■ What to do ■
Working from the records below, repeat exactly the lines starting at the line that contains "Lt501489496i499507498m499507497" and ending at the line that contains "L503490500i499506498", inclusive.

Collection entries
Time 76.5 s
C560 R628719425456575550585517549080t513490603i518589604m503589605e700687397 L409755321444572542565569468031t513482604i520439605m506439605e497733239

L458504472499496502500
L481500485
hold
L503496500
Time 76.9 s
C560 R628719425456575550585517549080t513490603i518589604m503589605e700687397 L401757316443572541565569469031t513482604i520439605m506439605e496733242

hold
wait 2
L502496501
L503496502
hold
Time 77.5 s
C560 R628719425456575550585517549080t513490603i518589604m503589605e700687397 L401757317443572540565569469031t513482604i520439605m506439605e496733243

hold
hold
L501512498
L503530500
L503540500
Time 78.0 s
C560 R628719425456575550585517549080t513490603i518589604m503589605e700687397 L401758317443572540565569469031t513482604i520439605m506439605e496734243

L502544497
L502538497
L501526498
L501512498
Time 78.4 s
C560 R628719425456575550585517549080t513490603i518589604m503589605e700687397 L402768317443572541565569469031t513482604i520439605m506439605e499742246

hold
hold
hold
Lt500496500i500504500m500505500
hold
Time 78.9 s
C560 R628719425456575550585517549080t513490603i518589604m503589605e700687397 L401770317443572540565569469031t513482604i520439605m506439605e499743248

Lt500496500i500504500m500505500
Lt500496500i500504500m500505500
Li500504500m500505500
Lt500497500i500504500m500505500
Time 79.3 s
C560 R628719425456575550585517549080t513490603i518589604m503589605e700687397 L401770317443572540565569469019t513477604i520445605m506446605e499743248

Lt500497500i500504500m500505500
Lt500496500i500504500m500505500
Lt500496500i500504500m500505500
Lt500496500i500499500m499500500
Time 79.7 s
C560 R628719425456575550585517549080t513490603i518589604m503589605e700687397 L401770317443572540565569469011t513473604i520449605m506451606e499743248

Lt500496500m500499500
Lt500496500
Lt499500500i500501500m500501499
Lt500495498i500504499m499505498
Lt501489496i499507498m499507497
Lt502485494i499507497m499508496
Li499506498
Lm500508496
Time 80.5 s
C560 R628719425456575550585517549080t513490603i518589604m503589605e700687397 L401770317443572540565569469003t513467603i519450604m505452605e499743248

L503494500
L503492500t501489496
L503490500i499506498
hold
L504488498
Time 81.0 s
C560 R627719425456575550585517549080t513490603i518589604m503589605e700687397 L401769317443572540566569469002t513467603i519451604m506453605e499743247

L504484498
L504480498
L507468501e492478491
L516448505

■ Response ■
Lt501489496i499507498m499507497
Lt502485494i499507497m499508496
Li499506498
Lm500508496
Time 80.5 s
C560 R628719425456575550585517549080t513490603i518589604m503589605e700687397 L401770317443572540565569469003t513467603i519450604m505452605e499743248

L503494500
L503492500t501489496
L503490500i499506498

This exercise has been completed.